No highschooler frozen nose-deep in a mire

of books, chiding me to change his fate.

No musty corpse nourishing flies in a living room

where the marble tiles pop, pop, and squeak

like the pearl of ice siphoning my warmth

from between my sore hands,

all while the pellucid nacre scurries to

reform it with salt water.

My nerves murmur that they are here

then my bones, my sinews, my throbs of pain.

The pearl throbs along.

Is it disco night within?

There must be.
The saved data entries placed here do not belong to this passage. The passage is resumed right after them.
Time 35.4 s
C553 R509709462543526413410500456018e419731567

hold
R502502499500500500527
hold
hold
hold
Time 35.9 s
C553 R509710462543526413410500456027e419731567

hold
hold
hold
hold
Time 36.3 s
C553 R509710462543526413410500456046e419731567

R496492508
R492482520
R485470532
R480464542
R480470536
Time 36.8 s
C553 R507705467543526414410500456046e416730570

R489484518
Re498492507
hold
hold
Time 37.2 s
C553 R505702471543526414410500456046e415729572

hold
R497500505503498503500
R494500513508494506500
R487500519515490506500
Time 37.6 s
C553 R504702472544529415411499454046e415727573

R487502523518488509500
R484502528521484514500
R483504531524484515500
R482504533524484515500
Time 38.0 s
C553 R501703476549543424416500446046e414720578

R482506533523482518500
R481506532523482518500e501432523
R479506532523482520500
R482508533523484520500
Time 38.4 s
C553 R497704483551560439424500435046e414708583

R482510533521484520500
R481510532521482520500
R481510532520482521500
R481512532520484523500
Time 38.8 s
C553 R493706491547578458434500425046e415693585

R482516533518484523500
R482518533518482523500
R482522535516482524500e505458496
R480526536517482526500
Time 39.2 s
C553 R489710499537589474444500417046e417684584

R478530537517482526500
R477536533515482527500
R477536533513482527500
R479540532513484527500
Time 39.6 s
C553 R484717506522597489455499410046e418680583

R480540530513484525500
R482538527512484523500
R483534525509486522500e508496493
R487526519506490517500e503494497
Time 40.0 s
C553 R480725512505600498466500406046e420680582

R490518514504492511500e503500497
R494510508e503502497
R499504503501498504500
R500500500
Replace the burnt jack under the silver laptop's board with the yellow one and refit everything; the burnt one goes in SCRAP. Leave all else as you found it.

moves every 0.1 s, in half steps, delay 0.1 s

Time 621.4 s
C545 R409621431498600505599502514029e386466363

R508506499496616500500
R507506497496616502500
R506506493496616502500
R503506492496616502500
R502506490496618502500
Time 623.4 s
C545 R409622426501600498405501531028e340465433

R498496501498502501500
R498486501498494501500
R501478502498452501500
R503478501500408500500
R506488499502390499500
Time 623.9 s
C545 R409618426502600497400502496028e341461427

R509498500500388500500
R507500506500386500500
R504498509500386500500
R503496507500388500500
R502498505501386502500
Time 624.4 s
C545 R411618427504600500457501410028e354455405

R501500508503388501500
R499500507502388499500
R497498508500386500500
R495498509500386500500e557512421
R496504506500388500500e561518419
The raving iridescence, the pop and fizz

and clinks, the heady sprays of sweat,

perfume on fabric on skin, the drum and bass stimulating

my heart’s marcato thumping,

harder and faster, like the moment of collapse

after the body overexerts on a run,

the body of ice folding, closing in on itself—

I want to be invited.

I want to be sealed in the moment before closure,

join the crowd dissolving in the cynosure,

coalesce into a treasure worth stringing,

a vine of pearls, succulent and perennial,

yet neither creeping nor ornamental.

But I want to sleep.

But an occupied club never sleeps.

So I keep vigil by this mother-of-pearl

and wait for the clam to demonstrate

the grace of opening up.

When it does, at last, I will wonder

why it chose to be clammed up,

indefinitely, while holding nothing but momentary relief

whose moment has long since passed.


Bryce Sng is a member of the youth literary collective, sploosh! (Instagram: @sploosh_sg), and the writing groups, Caesura (Instagram:  @caesura.col) and The Saturday Poets. His works have been published in magazines such as  Sekudu Quarterly, sploosh!, and Rainbow Fictioneers' Voyage, as well as the anthologies, A Few Little Words and Fair Tales from Distant Lands.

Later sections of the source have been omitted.